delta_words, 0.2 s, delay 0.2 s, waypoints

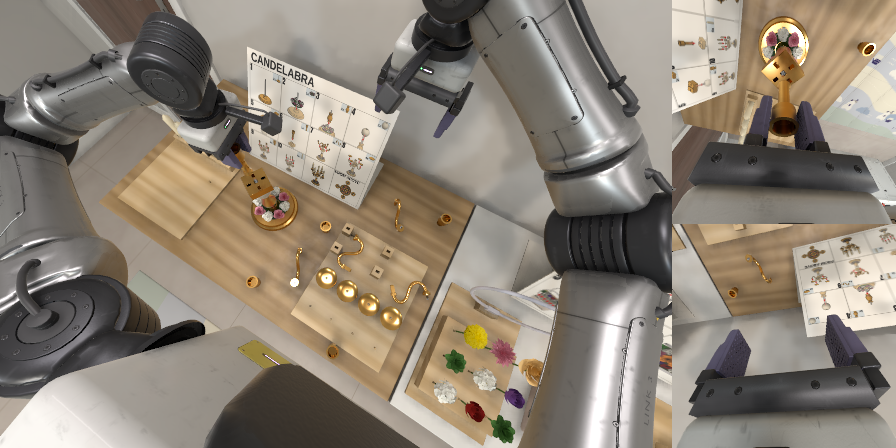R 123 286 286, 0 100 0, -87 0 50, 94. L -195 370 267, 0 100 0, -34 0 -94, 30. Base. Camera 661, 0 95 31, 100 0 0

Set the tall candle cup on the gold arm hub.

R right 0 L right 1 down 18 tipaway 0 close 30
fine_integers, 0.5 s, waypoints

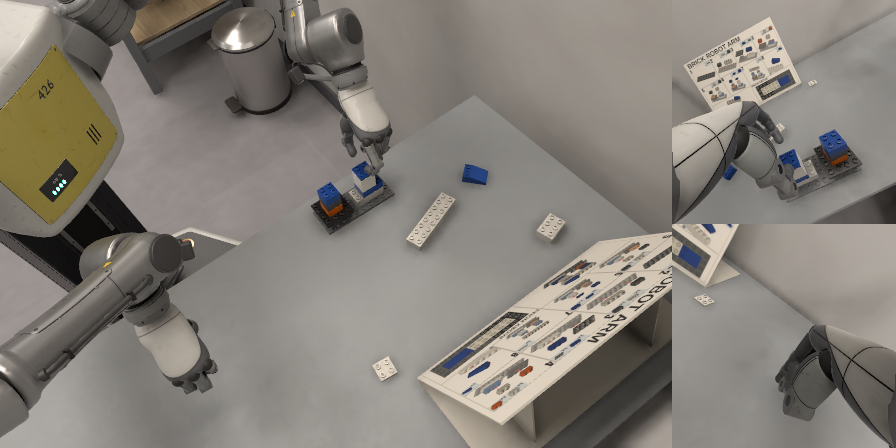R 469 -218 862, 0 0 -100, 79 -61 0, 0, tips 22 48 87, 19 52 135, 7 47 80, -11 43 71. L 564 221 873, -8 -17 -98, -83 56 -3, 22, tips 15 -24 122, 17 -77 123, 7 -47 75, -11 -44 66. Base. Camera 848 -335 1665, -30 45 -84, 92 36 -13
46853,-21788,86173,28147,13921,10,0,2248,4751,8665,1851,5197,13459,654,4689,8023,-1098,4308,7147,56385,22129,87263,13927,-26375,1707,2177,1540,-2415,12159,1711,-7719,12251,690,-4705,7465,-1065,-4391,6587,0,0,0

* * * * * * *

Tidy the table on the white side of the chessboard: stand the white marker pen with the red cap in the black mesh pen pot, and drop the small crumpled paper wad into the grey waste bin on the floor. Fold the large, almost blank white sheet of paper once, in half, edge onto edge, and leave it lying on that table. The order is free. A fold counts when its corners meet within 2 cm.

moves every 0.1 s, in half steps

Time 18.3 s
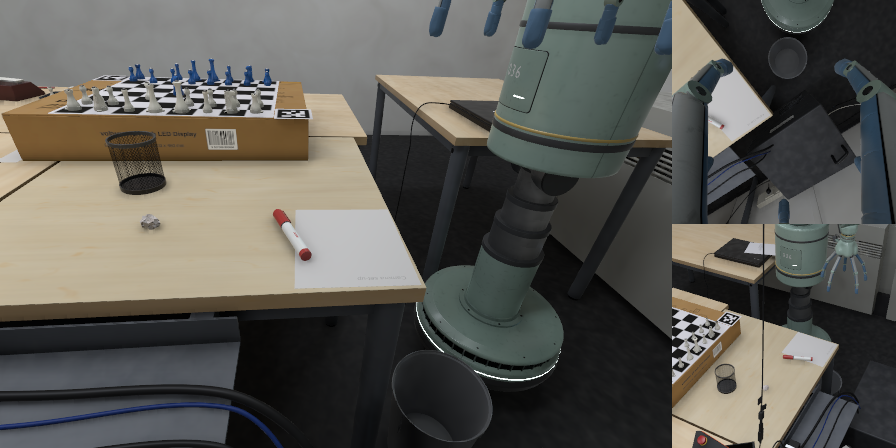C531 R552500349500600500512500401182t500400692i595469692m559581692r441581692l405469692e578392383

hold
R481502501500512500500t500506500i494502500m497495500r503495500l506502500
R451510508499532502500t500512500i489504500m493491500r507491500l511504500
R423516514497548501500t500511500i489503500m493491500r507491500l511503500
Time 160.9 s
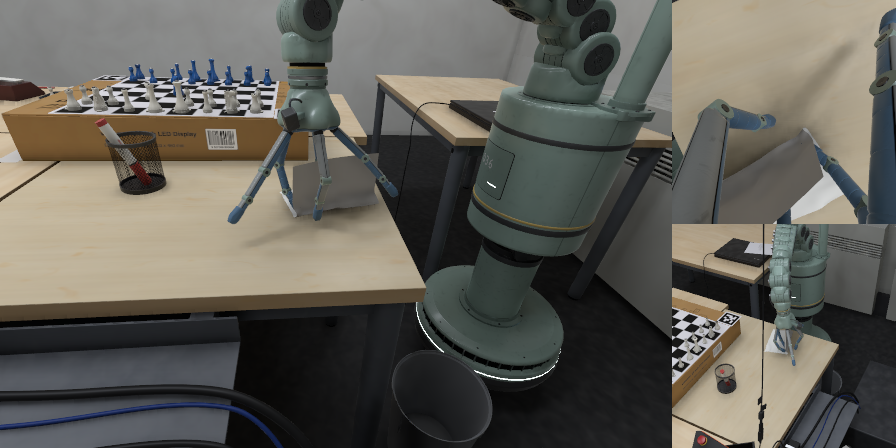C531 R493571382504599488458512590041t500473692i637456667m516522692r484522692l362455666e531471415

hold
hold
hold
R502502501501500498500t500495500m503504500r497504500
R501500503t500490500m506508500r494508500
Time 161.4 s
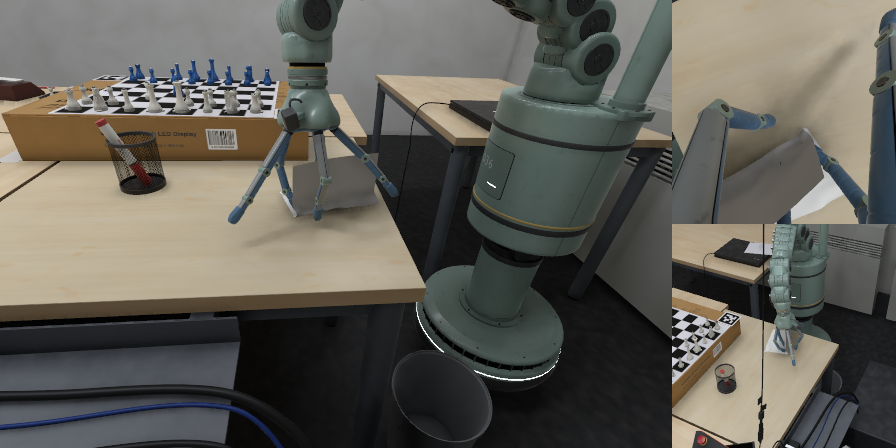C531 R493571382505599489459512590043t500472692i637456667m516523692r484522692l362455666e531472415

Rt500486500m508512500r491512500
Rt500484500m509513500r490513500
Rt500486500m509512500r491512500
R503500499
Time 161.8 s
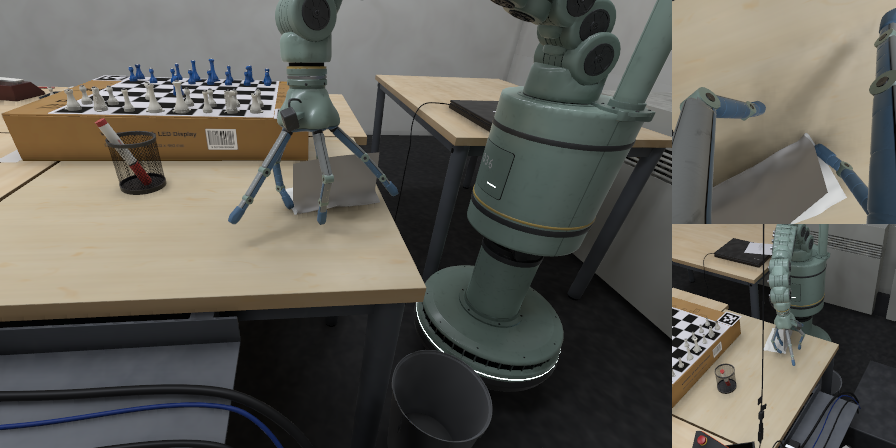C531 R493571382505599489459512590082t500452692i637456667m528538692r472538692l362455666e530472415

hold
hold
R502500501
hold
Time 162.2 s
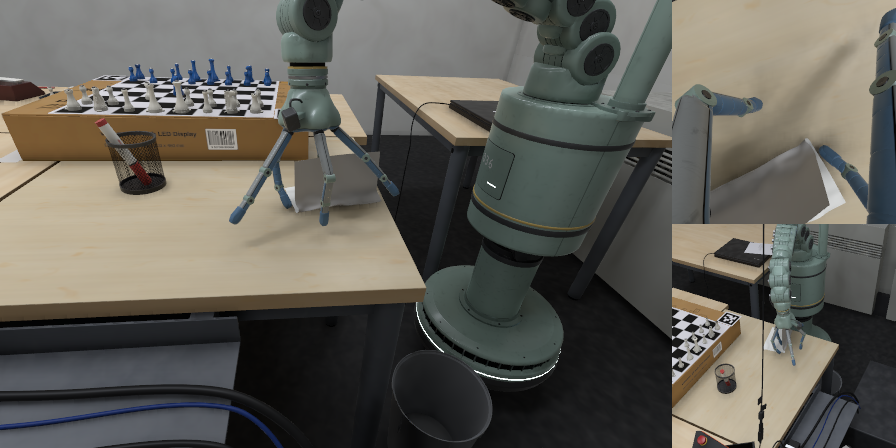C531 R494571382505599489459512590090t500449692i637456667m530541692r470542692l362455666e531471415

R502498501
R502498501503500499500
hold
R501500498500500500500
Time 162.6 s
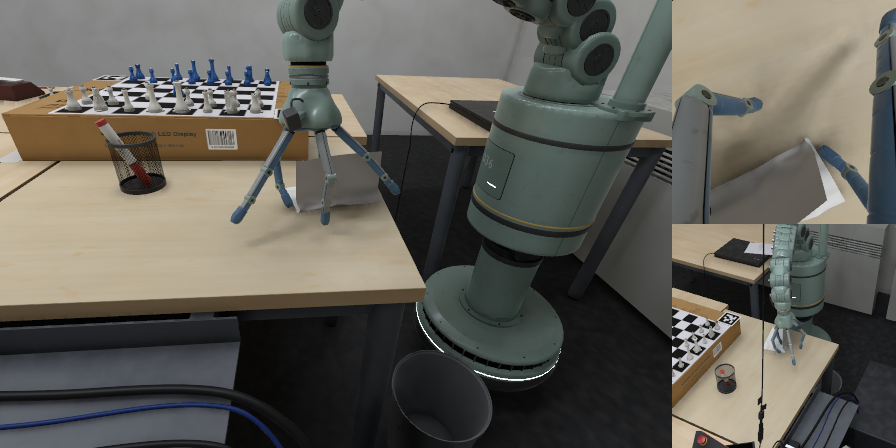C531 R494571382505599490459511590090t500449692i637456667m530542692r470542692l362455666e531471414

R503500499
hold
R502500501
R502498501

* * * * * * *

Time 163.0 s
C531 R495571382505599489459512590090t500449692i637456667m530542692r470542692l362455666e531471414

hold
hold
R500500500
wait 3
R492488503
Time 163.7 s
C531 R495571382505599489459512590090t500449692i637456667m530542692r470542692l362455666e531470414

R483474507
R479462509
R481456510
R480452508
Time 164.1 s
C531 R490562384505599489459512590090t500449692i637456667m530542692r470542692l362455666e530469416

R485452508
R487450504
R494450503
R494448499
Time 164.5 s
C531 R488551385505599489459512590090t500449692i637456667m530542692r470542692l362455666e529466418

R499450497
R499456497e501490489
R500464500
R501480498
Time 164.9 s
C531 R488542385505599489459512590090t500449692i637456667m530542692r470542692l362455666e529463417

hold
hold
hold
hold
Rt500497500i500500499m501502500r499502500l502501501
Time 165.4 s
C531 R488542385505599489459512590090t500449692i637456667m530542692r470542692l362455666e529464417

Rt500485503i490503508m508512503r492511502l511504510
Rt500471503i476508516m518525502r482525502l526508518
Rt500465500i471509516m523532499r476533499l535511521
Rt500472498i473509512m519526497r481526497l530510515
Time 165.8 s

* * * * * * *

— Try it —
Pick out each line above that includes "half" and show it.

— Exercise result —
Tidy the table on the white side of the chessboard: stand the white marker pen with the red cap in the black mesh pen pot, and drop the small crumpled paper wad into the grey waste bin on the floor. Fold the large, almost blank white sheet of paper once, in half, edge onto edge, and leave it lying on that table. The order is free. A fold counts when its corners meet within 2 cm.
moves every 0.1 s, in half steps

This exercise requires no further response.